2 GPUs don’t bring a lot of speedup compared to one since you add all those synchronization operations. The main speedup is that you should have double the batch size automatically so less iterations (unless you used max_steps in your command, as always, it’s hard to help you on what’s wrong without seeing the code your un).

Riiight, excellent. I used max_steps and didn’t notice the epoch is double for 2 GPUs. Awesome.

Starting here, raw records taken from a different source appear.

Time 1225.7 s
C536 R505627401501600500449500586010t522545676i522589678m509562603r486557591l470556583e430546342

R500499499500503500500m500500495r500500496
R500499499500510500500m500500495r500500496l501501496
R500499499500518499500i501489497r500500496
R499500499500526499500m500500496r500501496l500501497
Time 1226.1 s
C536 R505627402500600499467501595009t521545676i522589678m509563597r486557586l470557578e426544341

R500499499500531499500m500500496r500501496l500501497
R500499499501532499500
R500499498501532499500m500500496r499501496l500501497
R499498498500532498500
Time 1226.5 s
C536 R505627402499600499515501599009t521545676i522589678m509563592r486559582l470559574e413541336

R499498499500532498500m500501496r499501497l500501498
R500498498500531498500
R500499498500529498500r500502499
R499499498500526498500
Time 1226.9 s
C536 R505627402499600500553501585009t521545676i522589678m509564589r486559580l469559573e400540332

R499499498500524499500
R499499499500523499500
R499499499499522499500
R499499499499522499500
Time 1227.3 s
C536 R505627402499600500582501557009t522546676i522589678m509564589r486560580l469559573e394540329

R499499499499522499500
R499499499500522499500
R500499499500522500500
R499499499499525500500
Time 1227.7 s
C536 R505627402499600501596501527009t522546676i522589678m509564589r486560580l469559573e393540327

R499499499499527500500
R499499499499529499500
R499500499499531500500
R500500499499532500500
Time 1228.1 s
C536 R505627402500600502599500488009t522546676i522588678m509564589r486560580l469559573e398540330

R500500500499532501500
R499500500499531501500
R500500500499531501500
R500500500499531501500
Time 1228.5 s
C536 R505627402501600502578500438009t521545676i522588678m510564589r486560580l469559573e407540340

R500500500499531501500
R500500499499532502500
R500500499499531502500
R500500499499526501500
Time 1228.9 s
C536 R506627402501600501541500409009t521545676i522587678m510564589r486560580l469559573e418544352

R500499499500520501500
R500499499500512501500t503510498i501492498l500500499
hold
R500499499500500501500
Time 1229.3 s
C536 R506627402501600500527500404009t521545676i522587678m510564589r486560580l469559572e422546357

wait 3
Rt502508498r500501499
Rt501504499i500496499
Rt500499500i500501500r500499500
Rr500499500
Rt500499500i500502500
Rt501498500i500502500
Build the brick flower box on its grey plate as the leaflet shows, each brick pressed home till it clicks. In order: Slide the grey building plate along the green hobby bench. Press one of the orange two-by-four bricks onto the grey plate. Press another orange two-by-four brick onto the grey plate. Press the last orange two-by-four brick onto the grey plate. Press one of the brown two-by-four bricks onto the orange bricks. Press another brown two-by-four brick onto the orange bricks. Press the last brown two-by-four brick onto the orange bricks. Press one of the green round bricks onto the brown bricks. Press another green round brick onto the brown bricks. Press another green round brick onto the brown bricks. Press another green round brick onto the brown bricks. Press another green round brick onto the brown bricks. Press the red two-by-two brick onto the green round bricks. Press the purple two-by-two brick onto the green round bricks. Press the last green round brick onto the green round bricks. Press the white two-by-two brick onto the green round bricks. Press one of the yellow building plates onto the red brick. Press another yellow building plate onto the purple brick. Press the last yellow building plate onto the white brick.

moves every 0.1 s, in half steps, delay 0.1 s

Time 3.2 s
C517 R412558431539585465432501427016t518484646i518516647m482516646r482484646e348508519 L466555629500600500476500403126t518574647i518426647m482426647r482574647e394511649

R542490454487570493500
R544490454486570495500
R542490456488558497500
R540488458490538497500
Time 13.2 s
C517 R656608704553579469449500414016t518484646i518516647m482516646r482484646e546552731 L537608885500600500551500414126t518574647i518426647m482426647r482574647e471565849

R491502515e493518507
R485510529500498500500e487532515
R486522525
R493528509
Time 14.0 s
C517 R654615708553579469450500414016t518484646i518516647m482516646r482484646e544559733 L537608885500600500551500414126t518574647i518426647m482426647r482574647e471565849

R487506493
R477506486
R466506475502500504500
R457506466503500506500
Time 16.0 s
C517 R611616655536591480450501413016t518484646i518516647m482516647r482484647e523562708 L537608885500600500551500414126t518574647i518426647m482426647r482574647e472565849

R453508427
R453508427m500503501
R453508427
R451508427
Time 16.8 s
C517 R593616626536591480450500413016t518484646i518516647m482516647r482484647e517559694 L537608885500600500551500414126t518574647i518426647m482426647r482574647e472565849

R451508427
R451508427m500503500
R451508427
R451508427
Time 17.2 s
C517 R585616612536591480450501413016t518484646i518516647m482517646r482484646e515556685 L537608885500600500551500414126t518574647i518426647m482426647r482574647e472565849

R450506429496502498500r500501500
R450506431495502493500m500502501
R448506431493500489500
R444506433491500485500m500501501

While we are at it. I read Thomas’ article about GPU training where he advocates computing the loss in a parallel fashion. But I don’t see support for it in the trainer. It wasn’t worth it?

The Trainer lets you compute the loss how you want by subclassing and overriding compute_loss (see an example here). By default we use the basic loss since that’s the use case of most users.

1 Like

@sgugger I am trying to test multi-gpu training with the HF Trainer but for training a third party pytorch model. I have already overridden the compute_loss and the Trainer.train() runs without a problem on single GPU machines. On a 4-GPU EC2 machine I get the following error:

TrainerCallback
0%| | 0/20000 [00:00<?, ?it/s]Traceback (most recent call last):
File “train_hf_mlm_encoder_single_gpu.py”, line 222, in
main(params_dict)
File “train_hf_mlm_encoder_single_gpu.py”, line 218, in main
custom_trainer.train()
File “/home/a204311-DataScientist/anaconda3/envs/routing/lib/python3.6/site-packages/transformers/trainer.py”, line 1053, in train
tr_loss += self.training_step(model, inputs)
File “/home/a204311-DataScientist/anaconda3/envs/routing/lib/python3.6/site-packages/transformers/trainer.py”, line 1443, in training_step
loss = self.compute_loss(model, inputs)
File “/home/a204311-DataScientist/projects/trlabs_routing_transformer/routing_sum/mlm_pretrain/train_and_eval.py”, line 121, in compute_loss
return_loss=True
File “/home/a204311-DataScientist/anaconda3/envs/routing/lib/python3.6/site-packages/torch/nn/modules/module.py”, line 550, in call
result = self.forward(*input, **kwargs)
File “/home/a204311-DataScientist/anaconda3/envs/routing/lib/python3.6/site-packages/torch/nn/parallel/data_parallel.py”, line 154, in forward
replicas = self.replicate(self.module, self.device_ids[:len(inputs)])
File “/home/a204311-DataScientist/anaconda3/envs/routing/lib/python3.6/site-packages/torch/nn/parallel/data_parallel.py”, line 159, in replicate
return replicate(module, device_ids, not torch.is_grad_enabled())
File “/home/a204311-DataScientist/anaconda3/envs/routing/lib/python3.6/site-packages/torch/nn/parallel/replicate.py”, line 104, in replicate
buffer_copies_not_rg = _broadcast_coalesced_reshape(buffers_not_rg, devices, detach=True)
File “/home/a204311-DataScientist/anaconda3/envs/routing/lib/python3.6/site-packages/torch/nn/parallel/replicate.py”, line 68, in _broadcast_coalesced_reshape
return comm.broadcast_coalesced(tensors, devices)
File “/home/a204311-DataScientist/anaconda3/envs/routing/lib/python3.6/site-packages/torch/cuda/comm.py”, line 39, in broadcast_coalesced
return torch._C._broadcast_coalesced(tensors, devices, buffer_size)
RuntimeError: Unconvertible NCCL type
0%|

Any hints what may be causing this? I was under the impression that multi-GPU training should work out of the box with the Huggingface Trainer. Thank you for your help.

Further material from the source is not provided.